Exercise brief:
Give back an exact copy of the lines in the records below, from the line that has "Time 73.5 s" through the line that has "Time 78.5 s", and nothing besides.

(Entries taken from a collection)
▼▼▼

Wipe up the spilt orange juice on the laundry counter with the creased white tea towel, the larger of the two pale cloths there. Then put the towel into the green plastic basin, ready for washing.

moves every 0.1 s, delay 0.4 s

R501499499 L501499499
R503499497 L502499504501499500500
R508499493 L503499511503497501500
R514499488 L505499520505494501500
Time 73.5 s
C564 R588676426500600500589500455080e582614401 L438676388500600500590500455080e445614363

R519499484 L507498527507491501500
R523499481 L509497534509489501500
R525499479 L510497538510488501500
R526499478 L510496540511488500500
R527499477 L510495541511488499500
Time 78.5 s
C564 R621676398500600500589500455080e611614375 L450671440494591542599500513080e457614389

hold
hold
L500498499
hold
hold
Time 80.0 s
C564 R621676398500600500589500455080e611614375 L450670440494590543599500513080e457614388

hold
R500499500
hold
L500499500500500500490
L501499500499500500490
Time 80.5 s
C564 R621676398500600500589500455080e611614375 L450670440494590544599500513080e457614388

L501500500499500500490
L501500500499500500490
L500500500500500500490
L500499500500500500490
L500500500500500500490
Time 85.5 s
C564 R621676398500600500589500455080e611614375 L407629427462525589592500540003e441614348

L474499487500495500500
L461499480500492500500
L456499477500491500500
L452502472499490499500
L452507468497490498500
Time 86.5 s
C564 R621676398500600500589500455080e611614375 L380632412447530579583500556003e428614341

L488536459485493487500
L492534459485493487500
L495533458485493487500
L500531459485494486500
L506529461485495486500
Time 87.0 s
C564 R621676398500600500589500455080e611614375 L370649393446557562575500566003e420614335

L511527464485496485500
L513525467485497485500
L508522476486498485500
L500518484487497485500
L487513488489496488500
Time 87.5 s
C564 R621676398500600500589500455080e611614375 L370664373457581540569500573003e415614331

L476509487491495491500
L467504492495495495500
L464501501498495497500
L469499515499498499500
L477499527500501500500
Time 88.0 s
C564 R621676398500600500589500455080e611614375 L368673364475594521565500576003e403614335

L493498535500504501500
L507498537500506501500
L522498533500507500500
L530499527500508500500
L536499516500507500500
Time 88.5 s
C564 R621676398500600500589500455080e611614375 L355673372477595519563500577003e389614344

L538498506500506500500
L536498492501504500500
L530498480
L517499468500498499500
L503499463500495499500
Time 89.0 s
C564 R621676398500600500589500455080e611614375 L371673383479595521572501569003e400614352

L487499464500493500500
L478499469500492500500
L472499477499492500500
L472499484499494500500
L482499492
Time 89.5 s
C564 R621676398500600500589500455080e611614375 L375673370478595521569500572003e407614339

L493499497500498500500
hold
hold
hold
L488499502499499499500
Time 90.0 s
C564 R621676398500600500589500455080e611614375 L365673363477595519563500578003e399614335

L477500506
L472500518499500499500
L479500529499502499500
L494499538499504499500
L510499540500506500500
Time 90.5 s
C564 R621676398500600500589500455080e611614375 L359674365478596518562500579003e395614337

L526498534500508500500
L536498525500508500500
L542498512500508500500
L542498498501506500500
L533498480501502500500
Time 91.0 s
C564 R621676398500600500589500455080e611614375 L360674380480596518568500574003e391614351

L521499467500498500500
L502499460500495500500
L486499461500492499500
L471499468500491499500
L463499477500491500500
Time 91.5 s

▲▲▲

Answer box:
Time 73.5 s
C564 R588676426500600500589500455080e582614401 L438676388500600500590500455080e445614363

R519499484 L507498527507491501500
R523499481 L509497534509489501500
R525499479 L510497538510488501500
R526499478 L510496540511488500500
R527499477 L510495541511488499500
Time 78.5 s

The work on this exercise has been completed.